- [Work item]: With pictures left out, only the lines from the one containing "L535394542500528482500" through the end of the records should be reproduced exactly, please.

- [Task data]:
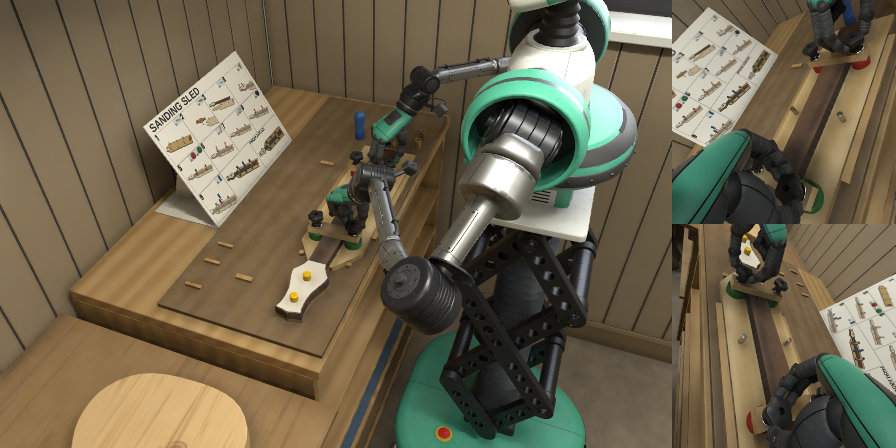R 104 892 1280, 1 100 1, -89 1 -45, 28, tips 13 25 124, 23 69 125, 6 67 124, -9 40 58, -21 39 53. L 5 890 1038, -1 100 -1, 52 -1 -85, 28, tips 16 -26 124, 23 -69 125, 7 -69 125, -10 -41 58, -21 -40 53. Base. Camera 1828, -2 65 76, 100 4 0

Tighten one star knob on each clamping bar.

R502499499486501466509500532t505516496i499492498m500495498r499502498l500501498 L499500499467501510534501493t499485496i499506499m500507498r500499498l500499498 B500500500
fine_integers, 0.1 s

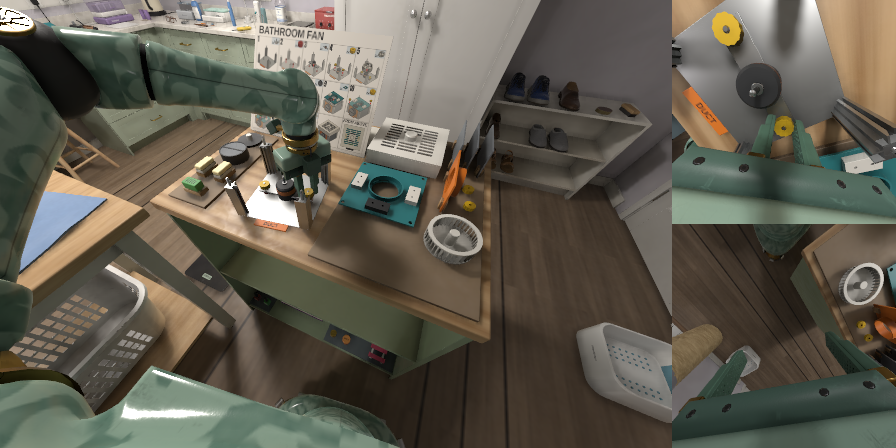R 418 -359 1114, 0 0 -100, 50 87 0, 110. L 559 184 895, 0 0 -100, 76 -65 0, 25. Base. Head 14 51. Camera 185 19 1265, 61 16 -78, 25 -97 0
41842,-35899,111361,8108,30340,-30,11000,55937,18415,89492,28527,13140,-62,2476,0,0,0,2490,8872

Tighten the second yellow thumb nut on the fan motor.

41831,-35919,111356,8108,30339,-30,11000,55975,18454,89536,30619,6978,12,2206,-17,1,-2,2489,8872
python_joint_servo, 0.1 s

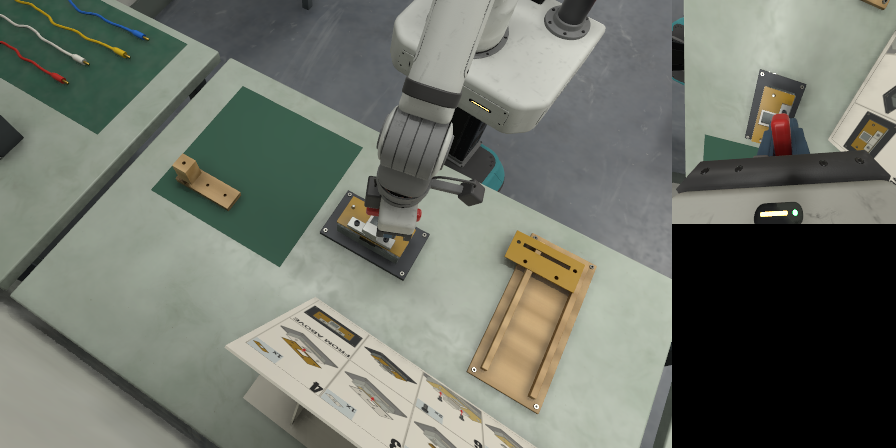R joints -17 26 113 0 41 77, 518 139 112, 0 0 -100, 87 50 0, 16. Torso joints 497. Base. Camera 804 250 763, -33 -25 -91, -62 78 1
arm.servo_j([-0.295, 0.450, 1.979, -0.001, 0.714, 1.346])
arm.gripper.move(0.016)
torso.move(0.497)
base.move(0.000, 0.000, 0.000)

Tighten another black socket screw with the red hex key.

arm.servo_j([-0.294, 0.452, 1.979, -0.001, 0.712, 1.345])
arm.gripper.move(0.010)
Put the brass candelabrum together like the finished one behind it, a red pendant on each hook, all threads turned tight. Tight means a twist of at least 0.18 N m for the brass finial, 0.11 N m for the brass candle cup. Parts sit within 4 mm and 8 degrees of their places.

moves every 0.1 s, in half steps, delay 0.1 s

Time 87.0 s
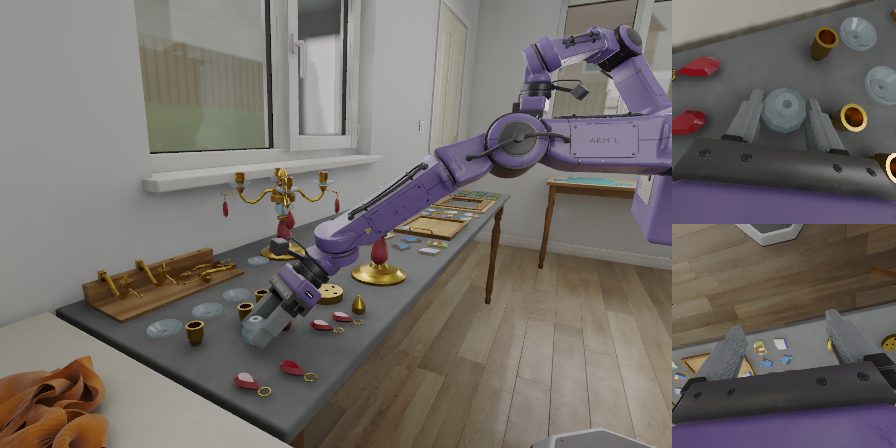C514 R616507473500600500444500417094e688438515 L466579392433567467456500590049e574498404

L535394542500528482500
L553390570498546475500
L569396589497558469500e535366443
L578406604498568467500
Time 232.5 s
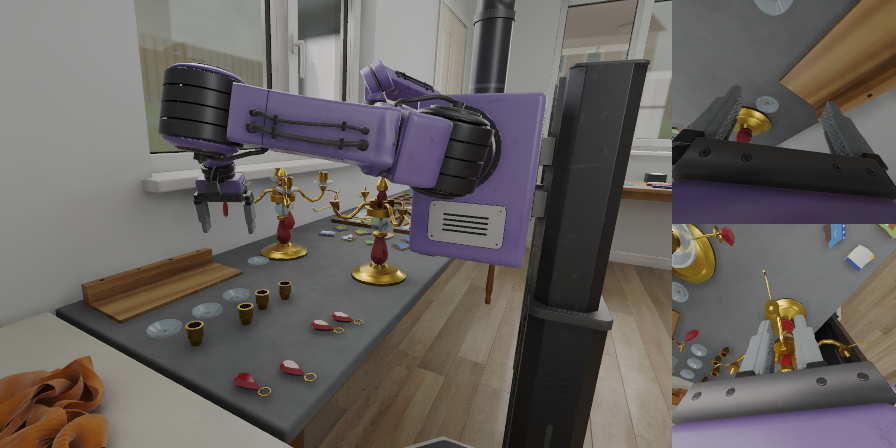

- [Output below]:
L535394542500528482500
L553390570498546475500
L569396589497558469500e535366443
L578406604498568467500
Time 232.5 s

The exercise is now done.